Amor a la Verdad. La familia, según el orden del amor
Amor que se traduce en estudiarla, superando ignorancias y prejuicios, y disponerse humildemente a ser ayudado, e incluso, corregido.
Carta de los Derechos de la Familia, documento emitido por la Sede Apostólica, cumplirá su 30º aniversario este año.
Si no nos podemos explicar la vida como exclusivo fruto del logro y voluntad personales, sino que siempre descubrimos a personas que han contribuido y colaborado no sólo para que existiéramos sino para tener esta u otra vida, es cierto que tampoco nos proyectamos ahora ni en el futuro de forma aislada. Mi ser no se explica sin la intervención de mi padres y, en última instancia, del Creador –sólo él puede crear de la nada mi alma espiritual, que es, por eso, absolutamente única y singular. En efecto, es un hecho que los demás son fundamentales en nuestra vida, de alguna forma los necesitamos. Pero también es verdad que tal necesidad no explica ni agota del todo nuestras relaciones con los demás, en cuyo caso correríamos el riesgo de vivir con los demás sólo por el interés de la sobrevivencia.

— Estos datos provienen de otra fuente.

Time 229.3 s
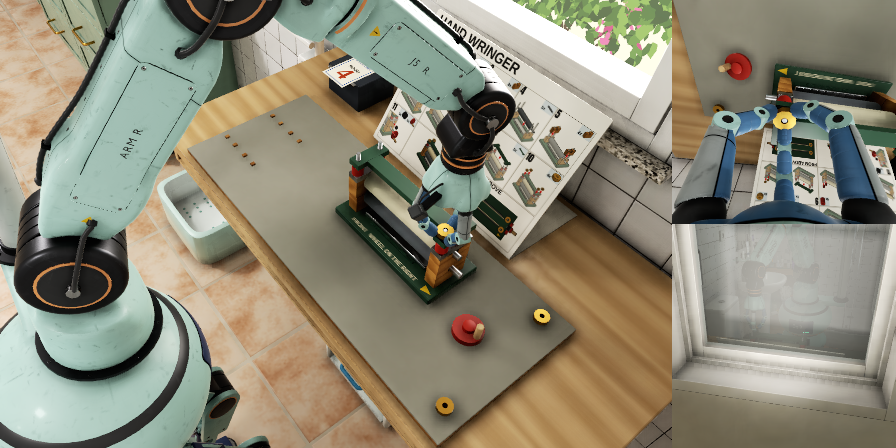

Esto es el reflejo de una verdad muy profunda del ser humano, y es que precisamente por nuestra dignidad de personas las relaciones, aun necesarias, con los demás, no pueden reducirse a un mero intercambio instrumental de mercancías o servicios. No somos un homo economicus sino personas hechas para trascenderse a sí mismas en la comunión interpersonal. Por eso, la manera en que esas relaciones responde mejor al valor de la persona con toda su dignidad es la de gratuidad y del amor desinteresado.
No es fácil amar y ser amados desinteresadamente, por eso tendemos a hacer valer ante los demás nuestros méritos personales para ser valorados positivamente. Pero esto último hace consistir nuestro valor en algo que podemos lograr o que podemos perder –un puesto, el dinero, un título. De nuevo existe un riesgo, esta vez el de la apariencia y el engaño, que tampoco deja lugar a la gratuidad. Por las características que buscamos tal relación parece responder a lo que Tomás de Aquino, siguiendo a Aristóteles, denomina verdadera amistad o amistad entre los buenos. En efecto, se la puede identificar a través de cinco condiciones que seta amistad cumple: cada amigo quiere que su amigo exista, quiere además su bien y lo procura con hechos concretos, convive con él en armonía y paz, y se de unión de sentimientos hasta el punto de alegrarse o entristecerse cuando el amigo se alegra o entristece (Suma Teológica, II-IIa, q. 25, a. 7, in c).
Y sin embargo, si ésta es la manera en que crecemos más plenamente como personas debe existir una instancia natural que la favorezca. ¿Y cuál es el lugar natural en que podemos amar y ser amados por los demás no por los beneficios que aportemos o por las necesidades que se satisfacen sino por lo que somos? ¿Cuál es el lugar que más puede favorecer la verdadera amistad por la que se quiere al amigo como un bien y se quiere su bien por sí mismo?
Por eso, el amor a la verdad es condición para cualquier otro amor: no se puede amar lo que no se conoce, y el que ama quiere profundizar siempre más en la verdad de su amado. Amar la verdad hace posible amar de verdad.
El que ama la verdad quiere ayudar a salir a los que viven en la falsedad o el error y por eso les corrige. Desde esta actitud, la corrección cobra un cariz positivo: como ayuda en el camino de la madurez personal.
Así, pues, amar la verdad no sólo implica estudiarla superando ignorancias y prejuicios, sino también contar con la disposición humilde del que puede ser ayudado, e incluso, corregido, en el camino hacia la verdad.